SPIDeRS tackles invisible capture of 3D shape and surface reflectance by projecting per-pixel AoLP polarization patterns and decoding them with an RGB-polarimetric camera. The core idea is to use a TN-LC-based polarization projector to modulate AoLP at each pixel, enabling simultaneous recovery of depth, per-pixel surface normals, and BRDF without altering the surface appearance, and even enabling relighting. The method combines a physically grounded pBRDF model (FMBRDF) with a robust AoLP extraction pipeline that accounts for ambient and diffuse components, achieving depth maps comparable to traditional methods while preserving texture.

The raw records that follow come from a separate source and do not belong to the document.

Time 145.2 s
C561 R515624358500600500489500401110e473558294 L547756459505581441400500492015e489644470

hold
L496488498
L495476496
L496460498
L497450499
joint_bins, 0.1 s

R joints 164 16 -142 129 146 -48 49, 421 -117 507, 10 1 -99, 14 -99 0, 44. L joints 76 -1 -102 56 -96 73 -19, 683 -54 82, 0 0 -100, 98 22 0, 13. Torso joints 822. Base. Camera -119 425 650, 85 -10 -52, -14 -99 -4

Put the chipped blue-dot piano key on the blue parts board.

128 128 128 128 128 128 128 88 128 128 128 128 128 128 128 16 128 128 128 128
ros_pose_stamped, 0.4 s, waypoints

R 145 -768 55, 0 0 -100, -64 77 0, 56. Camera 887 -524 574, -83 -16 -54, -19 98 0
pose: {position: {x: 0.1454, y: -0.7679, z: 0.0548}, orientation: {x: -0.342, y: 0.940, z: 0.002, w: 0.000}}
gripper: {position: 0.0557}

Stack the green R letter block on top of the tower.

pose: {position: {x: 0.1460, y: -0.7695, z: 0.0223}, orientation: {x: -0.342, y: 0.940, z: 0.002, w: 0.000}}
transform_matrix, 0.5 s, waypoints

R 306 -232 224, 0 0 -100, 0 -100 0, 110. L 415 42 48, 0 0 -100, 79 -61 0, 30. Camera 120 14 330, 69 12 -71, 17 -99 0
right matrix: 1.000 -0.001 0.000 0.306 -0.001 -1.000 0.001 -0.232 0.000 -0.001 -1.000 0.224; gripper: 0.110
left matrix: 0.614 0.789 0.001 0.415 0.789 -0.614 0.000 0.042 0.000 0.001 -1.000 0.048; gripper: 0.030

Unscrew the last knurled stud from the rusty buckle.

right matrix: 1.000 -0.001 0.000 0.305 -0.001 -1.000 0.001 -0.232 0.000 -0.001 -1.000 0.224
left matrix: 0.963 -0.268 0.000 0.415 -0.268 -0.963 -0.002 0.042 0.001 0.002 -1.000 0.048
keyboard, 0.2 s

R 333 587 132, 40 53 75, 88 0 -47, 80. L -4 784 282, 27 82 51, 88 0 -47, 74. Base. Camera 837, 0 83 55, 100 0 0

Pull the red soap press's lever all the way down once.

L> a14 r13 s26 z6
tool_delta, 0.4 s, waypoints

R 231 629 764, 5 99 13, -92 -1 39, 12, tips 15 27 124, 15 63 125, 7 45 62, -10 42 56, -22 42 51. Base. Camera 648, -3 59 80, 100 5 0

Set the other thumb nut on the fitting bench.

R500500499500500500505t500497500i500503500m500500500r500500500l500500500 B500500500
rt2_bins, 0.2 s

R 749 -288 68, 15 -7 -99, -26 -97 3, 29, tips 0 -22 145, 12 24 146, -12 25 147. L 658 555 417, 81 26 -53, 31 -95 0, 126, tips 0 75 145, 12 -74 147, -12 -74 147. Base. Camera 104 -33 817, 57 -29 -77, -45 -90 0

This invisible sensing capability holds promise for real-world xR, robotics, and HCI applications, where maintaining natural appearance during sensing is crucial.

Abstract

Can we capture shape and reflectance in stealth? Such capability would be valuable for many application domains in vision, xR, robotics, and HCI. We introduce structured polarization for invisible depth and reflectance sensing (SPIDeRS), the first depth and reflectance sensing method using patterns of polarized light. The key idea is to modulate the angle of linear polarization (AoLP) of projected light at each pixel. The use of polarization makes it invisible and lets us recover not only depth but also directly surface normals and even reflectance. We implement SPIDeRS with a liquid crystal spatial light modulator (SLM) and a polarimetric camera. We derive a novel method for robustly extracting the projected structured polarization pattern from the polarimetric object appearance. We evaluate the effectiveness of SPIDeRS by applying it to a number of real-world objects. The results show that our method successfully reconstructs object shapes of various materials and is robust to diffuse reflection and ambient light. We also demonstrate relighting using recovered surface normals and reflectance. We believe SPIDeRS opens a new avenue of polarization use in visual sensing.

Figures (11)

• Figure 1: We propose structured polarization, a novel invisible 3D sensing method using polarized light with per-pixel modulation of the angle of linear polarization. The method enables completely stealth measurement of 3D shape, surface normals, and reflectance.
• Figure 2: DoLP and AoLP rotation through TN liquid crystal. The angle $\phi$ is the AoLP of the incident light. The TN liquid crystal enables us to control the AoLP arbitrarily in the range of $90^\circ$.
• Figure 3: AoLP pattern extraction from polarimetric reflection on the object. Diffuse reflection and ambient light alter the AoLP throw in the reflected polarimetric object appearance and cause decoding errors (left). Our extraction method robustly extracts the true projected pattern (right).
• Figure 4: Calibration results of DoLP and AoLP when the polarizing filter before the SLM is horizontal (Filter 1) and rotated by $45^\circ$ (Filter 2). We can continuously rotate the AoLP in the range of $[0^\circ, 90^\circ]$ by changing the pixel value. The DoLP is large enough to be detected for the horizontal filter.
• Figure 5: Polarization projector-camera system implementing SPIDeRS. Our polarization projector consists of an LED telecentric illuminator with a polarizer, SLM, and convex lens.